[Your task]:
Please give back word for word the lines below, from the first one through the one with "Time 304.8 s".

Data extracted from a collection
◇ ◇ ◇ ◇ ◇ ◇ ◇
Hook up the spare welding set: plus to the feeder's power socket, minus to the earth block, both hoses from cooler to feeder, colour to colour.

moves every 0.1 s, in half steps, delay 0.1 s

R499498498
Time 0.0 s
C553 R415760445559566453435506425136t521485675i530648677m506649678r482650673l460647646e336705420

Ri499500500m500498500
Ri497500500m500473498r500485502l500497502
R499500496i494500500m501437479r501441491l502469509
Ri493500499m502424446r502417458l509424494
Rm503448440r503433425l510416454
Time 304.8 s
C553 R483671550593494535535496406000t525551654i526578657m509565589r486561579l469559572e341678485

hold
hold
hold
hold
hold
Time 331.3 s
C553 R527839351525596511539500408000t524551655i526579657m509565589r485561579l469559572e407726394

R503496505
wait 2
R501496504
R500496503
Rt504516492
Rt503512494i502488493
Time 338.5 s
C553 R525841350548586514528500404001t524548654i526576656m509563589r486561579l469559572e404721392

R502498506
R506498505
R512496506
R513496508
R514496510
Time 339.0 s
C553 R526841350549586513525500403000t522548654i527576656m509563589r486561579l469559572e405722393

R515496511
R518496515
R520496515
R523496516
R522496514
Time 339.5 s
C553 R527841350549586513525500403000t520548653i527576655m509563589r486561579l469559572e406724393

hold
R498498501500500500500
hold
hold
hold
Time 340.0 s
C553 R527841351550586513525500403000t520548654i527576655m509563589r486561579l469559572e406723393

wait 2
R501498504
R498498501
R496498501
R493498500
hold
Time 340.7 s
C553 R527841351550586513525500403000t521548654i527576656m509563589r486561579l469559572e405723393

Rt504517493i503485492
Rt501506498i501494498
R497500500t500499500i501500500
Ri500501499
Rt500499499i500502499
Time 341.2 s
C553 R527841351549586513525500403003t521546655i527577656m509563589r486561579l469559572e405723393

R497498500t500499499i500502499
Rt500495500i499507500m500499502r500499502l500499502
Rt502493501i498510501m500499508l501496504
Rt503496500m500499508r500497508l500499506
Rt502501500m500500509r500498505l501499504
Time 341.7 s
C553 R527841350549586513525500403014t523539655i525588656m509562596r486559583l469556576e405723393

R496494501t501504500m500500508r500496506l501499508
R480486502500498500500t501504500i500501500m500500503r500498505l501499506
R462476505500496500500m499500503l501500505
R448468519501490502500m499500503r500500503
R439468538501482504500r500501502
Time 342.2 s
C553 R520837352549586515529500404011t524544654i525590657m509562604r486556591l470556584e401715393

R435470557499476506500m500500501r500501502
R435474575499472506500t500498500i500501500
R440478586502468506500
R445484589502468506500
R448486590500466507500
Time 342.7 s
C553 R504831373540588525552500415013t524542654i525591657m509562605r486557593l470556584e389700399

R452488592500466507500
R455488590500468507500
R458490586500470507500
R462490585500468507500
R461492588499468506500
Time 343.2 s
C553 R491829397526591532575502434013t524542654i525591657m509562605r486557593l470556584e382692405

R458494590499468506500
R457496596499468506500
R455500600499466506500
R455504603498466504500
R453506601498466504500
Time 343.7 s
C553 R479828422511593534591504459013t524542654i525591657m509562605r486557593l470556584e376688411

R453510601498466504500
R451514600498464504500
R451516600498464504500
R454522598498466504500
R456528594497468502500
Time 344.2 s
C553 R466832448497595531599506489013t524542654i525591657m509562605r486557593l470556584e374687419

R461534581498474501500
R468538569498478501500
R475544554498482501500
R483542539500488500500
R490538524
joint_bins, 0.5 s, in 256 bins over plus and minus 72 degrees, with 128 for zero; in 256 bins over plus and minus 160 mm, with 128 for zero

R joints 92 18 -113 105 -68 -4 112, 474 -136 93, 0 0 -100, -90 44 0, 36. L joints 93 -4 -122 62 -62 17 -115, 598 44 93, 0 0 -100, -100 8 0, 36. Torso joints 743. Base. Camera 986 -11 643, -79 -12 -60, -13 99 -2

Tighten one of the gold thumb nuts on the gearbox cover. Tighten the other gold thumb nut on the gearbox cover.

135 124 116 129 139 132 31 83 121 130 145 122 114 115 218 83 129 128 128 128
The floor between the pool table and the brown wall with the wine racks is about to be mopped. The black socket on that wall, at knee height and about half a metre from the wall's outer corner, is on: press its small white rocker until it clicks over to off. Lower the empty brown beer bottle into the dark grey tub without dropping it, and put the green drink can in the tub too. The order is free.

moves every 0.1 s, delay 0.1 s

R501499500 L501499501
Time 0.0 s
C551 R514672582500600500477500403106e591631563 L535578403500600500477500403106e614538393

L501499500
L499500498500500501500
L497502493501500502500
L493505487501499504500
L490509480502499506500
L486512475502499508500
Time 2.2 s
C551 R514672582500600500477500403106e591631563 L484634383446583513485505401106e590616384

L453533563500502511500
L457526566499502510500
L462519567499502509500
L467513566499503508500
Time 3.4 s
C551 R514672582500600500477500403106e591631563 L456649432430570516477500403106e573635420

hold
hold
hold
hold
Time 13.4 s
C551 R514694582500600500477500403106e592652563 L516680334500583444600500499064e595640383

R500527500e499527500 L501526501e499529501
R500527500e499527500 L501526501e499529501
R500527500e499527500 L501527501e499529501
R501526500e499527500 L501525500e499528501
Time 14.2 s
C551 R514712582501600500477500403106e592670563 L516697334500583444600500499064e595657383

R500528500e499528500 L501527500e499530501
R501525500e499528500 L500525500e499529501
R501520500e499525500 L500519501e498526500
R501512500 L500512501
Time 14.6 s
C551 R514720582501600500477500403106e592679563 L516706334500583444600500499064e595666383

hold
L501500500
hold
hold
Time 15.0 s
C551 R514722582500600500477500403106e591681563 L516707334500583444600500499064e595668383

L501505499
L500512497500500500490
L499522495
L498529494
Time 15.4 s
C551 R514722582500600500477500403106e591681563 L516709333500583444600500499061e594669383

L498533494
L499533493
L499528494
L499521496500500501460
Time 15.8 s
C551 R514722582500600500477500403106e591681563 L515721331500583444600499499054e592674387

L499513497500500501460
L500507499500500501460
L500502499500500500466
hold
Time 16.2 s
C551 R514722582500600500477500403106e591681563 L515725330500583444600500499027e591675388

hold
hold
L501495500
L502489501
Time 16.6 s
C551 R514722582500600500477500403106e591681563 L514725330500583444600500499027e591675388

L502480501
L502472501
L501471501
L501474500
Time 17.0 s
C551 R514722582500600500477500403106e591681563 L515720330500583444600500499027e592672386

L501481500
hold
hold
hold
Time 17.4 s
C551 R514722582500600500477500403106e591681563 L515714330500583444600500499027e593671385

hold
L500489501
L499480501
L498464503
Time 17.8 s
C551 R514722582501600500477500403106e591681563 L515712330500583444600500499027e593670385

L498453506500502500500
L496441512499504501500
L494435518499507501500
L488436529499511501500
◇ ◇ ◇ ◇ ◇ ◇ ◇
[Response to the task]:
Hook up the spare welding set: plus to the feeder's power socket, minus to the earth block, both hoses from cooler to feeder, colour to colour.

moves every 0.1 s, in half steps, delay 0.1 s

R499498498
Time 0.0 s
C553 R415760445559566453435506425136t521485675i530648677m506649678r482650673l460647646e336705420

Ri499500500m500498500
Ri497500500m500473498r500485502l500497502
R499500496i494500500m501437479r501441491l502469509
Ri493500499m502424446r502417458l509424494
Rm503448440r503433425l510416454
Time 304.8 s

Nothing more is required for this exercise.